The executive officer in charge of Impact Strategy reports the results of Impact Strategy Committee discussions and deliberations to the Board of Executive Officers, enabling necessary decisions to be made. The executive officers and functional leaders, who are in charge of promoting Impact Strategy initiatives, also then communicate updates and decisions made in the Impact Strategy Committee to their respective functions to facilitate action. Information is also shared at the Impact Strategy Committee from other related committees that are deeply involved in activities.

In FYE2022, the structure and function of the Impact Strategy Committee was rearranged to reflect revisions made by the Tokyo Stock Exchange to Japan’s Corporate Governance Code and ensure ultimate oversight of sustainability issues by our Board of Directors. The position of the Impact Strategy Committee as a venue for encouraging cross-divisional discussion of policies and measures has been strengthened, with more senior leaders appointed to the committee.

Recent discussion in FYE2022 at the Impact Strategy Committee included defining the KPI monitoring and tracking processes for material issues that were updated in FYE2021, risk assessment processes, creating a workplace and society that facilitate active participation of people with disabilities, and general progress and policies relating to human rights due diligence and TCFD, etc.

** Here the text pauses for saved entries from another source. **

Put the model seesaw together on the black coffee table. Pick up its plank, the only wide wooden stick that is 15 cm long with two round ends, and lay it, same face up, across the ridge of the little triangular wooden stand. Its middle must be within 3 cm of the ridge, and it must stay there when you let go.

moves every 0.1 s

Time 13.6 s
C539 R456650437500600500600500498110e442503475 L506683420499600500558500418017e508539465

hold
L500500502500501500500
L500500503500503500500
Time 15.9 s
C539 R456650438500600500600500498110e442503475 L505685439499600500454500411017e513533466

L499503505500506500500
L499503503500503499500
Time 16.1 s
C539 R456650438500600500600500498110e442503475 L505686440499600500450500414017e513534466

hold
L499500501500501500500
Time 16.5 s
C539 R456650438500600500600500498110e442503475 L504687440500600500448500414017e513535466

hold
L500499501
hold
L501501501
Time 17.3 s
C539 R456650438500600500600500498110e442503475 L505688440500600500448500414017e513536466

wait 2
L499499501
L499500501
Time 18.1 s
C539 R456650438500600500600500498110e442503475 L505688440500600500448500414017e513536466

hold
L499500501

Regarding the compensation system for executive officers, we have introduced stock-linked compensation that helps encourage their contribution to improving the company’s medium- to long-term corporate value, including environmental, social and governance (ESG) factors. For officers who are expected to improve the company’s value over the medium- to long-term, including from an ESG perspective, the ratio of stock-linked compensation to total compensation is set higher based on the deliberation of the Compensation Committee.